> I think the leaders in this space are glusterfs, and ceph.

I set up my home email server as a pair of LXC instances on top of GlusterFS 
last year. After almost a year of working more-or-less OK, I ditched it for an 
old-school design: unison running under cron every 5 minutes.

I found 3 problems trying to make GlusterFS work: it burns nearly 1 second of 
time per inode on every fopen, it creates tens of thousands of sync-status 
files in a bushy tree under .glusterfs, and over the course of a year I've had 
about 3 tough-to-diagnose split-brain situations, one of which went undetected 
for weeks.

Documentation is scant, performance is poor for many routine operations like 
rsync, and monitoring tools are nonexistent. Its main benefit is relative ease 
of setup, and if you're a licensed RHEL user, you can get support.

I'm back to square 1 on distributed/clustering solutions. At home I have notes 
on moosefs, cephfs and others I've tried.

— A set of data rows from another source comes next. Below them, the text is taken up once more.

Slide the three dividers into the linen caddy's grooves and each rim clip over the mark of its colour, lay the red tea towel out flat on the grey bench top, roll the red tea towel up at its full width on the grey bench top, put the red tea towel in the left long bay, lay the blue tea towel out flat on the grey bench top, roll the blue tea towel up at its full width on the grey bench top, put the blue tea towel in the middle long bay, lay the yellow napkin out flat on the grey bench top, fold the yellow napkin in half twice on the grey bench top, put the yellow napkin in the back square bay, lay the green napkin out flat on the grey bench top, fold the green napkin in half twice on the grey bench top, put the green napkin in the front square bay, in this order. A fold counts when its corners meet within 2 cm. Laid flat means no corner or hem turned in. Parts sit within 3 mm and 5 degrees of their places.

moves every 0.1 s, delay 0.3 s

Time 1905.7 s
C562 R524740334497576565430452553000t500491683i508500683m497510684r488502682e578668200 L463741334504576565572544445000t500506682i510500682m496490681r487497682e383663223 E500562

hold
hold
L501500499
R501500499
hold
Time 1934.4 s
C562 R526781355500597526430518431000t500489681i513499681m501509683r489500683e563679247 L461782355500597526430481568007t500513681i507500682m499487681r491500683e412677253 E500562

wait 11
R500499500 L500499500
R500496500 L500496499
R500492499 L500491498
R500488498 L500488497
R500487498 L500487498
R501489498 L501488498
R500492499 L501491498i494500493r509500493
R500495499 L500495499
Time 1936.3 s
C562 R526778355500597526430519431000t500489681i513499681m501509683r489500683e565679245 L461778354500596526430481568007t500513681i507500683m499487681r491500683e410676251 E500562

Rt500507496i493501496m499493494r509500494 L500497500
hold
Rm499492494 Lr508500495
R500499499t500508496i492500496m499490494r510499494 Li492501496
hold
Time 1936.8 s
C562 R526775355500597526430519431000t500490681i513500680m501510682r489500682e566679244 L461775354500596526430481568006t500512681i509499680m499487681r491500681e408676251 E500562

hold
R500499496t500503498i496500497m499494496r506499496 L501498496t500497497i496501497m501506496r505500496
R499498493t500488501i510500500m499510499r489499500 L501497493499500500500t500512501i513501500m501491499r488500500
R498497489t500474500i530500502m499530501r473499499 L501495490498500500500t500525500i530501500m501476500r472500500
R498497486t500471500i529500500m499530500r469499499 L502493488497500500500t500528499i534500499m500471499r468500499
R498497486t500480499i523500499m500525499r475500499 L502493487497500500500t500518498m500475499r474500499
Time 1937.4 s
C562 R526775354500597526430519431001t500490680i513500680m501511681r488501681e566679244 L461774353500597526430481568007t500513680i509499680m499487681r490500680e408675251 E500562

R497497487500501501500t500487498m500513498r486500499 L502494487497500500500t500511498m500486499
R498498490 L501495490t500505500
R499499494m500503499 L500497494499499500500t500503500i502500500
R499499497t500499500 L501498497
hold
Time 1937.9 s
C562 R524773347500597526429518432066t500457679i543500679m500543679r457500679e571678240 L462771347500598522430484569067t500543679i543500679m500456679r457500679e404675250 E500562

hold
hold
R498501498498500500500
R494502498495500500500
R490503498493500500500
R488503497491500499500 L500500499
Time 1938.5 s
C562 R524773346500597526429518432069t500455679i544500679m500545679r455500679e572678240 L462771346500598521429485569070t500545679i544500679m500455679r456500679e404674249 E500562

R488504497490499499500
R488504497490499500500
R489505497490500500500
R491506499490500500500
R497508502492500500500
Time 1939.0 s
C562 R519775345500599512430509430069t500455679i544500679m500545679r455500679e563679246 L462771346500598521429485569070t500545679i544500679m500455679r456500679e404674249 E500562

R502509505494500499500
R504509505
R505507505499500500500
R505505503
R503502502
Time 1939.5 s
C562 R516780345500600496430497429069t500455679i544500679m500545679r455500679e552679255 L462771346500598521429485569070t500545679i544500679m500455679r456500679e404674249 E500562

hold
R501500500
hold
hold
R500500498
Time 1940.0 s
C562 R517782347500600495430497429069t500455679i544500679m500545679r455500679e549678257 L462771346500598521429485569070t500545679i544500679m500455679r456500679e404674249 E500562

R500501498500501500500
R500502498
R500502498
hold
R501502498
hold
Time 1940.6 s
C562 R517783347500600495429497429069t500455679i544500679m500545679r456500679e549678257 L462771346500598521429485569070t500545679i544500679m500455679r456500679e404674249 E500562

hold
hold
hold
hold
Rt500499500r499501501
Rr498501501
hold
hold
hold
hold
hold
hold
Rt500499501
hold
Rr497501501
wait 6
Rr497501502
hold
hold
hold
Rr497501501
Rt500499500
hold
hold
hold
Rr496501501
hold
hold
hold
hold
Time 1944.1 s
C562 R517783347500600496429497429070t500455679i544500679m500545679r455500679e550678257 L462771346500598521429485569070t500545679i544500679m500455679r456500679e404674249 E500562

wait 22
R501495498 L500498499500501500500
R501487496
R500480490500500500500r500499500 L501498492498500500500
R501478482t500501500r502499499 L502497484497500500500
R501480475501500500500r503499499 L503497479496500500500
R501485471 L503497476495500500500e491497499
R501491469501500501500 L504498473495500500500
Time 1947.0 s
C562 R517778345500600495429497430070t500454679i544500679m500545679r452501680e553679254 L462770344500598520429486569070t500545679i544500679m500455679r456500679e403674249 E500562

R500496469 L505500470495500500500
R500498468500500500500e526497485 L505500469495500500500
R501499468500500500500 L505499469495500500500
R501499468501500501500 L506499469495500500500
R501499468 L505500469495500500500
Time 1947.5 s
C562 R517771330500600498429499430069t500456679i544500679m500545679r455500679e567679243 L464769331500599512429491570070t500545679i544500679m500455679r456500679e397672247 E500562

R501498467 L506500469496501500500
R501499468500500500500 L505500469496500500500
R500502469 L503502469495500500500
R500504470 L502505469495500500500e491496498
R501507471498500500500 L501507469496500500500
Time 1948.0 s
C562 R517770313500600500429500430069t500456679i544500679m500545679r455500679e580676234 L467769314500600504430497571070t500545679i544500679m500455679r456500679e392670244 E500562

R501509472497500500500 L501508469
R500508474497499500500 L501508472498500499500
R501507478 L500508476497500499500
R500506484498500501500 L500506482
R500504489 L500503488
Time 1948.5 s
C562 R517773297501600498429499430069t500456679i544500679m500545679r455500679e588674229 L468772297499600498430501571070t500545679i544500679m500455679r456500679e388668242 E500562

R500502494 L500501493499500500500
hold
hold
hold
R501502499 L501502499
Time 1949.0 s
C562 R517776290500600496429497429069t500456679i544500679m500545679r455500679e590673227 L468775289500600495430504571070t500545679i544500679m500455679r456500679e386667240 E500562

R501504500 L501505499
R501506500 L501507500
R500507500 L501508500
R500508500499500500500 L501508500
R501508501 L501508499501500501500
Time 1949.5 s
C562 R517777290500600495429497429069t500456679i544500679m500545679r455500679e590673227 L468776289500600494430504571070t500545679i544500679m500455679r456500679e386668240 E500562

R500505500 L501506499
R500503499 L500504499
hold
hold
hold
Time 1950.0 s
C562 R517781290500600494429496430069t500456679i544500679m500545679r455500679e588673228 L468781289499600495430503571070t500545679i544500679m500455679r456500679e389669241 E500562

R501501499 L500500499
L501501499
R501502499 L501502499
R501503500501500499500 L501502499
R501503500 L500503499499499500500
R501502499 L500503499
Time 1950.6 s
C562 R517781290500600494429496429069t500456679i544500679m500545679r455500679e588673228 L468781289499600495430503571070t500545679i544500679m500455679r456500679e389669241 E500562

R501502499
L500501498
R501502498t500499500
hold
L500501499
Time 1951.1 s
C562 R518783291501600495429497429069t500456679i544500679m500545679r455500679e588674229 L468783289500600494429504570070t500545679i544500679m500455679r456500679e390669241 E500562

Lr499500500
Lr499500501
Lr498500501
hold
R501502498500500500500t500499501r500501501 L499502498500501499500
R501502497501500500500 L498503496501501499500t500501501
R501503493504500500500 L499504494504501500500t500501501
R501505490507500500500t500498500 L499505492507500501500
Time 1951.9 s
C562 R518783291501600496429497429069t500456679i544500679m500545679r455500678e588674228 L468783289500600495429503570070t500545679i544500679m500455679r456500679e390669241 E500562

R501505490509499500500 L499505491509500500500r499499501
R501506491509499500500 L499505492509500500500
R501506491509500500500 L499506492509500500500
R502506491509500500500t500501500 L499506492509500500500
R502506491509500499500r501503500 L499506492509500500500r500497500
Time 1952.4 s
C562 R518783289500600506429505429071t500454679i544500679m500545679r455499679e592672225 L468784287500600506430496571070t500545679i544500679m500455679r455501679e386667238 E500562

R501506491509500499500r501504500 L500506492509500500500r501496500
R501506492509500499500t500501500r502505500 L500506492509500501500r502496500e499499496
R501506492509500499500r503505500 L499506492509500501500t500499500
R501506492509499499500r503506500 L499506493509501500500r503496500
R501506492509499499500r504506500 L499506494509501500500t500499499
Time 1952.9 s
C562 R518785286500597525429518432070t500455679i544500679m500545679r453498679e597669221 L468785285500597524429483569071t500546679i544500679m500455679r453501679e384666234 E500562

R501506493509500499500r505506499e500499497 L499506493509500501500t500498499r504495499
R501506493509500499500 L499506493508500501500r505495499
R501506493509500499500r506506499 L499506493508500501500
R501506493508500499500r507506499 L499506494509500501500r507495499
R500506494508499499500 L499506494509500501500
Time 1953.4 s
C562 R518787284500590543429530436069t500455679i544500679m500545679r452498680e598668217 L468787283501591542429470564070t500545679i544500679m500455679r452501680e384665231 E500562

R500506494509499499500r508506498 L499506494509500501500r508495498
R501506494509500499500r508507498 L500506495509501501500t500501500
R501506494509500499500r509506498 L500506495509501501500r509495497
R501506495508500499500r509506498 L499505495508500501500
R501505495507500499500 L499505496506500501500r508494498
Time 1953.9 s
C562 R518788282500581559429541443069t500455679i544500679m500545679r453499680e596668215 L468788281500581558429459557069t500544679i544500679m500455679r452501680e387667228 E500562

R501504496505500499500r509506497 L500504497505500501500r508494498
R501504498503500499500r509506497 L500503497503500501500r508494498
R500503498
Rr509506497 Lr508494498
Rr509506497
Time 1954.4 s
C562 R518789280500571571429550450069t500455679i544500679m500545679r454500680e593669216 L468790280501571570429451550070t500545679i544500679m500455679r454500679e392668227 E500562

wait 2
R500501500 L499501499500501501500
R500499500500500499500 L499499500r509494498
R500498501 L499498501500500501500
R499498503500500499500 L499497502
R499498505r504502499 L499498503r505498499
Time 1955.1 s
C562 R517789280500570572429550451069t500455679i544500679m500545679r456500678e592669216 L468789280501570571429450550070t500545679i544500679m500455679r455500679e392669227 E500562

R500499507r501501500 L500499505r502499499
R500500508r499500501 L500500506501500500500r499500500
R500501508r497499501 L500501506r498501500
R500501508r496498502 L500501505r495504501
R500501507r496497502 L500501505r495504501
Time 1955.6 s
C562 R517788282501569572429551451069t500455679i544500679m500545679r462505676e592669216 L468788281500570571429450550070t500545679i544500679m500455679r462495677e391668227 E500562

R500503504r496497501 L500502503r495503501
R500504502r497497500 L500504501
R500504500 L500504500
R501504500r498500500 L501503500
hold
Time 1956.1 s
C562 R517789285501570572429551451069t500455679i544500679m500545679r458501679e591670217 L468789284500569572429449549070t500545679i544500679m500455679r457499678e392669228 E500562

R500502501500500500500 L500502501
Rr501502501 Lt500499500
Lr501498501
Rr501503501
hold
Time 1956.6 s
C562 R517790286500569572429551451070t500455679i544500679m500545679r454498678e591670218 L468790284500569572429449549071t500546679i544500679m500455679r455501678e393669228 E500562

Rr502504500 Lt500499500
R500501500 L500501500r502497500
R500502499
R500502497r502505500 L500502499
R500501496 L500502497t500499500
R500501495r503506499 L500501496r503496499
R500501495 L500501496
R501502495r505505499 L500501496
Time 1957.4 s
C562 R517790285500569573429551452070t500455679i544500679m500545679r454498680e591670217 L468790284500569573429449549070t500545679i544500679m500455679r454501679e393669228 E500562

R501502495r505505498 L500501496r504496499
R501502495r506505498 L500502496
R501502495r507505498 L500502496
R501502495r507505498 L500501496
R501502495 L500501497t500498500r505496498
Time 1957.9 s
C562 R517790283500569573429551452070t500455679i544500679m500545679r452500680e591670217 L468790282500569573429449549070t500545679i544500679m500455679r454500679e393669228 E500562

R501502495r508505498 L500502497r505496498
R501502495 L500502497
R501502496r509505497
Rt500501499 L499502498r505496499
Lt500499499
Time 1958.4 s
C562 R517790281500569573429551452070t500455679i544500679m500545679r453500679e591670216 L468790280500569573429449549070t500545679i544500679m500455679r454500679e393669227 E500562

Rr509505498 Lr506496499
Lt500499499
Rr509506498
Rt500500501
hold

The 8000-lb gorilla is weighing in on this, with ultimate vendor lock-in: AWS 
is rolling out file-storage solutions that will be tempting for many 
enterprises, and costly to move off of once large data sets are in place. My 
employer is merrily going down that road, with petabytes already stored there. 
Their latest offering provides a mountable volume, but is missing basics like 
snapshots, quotas, ACLs and monitoring (and probably always will because those 
are user space concepts that AWS punts to the user).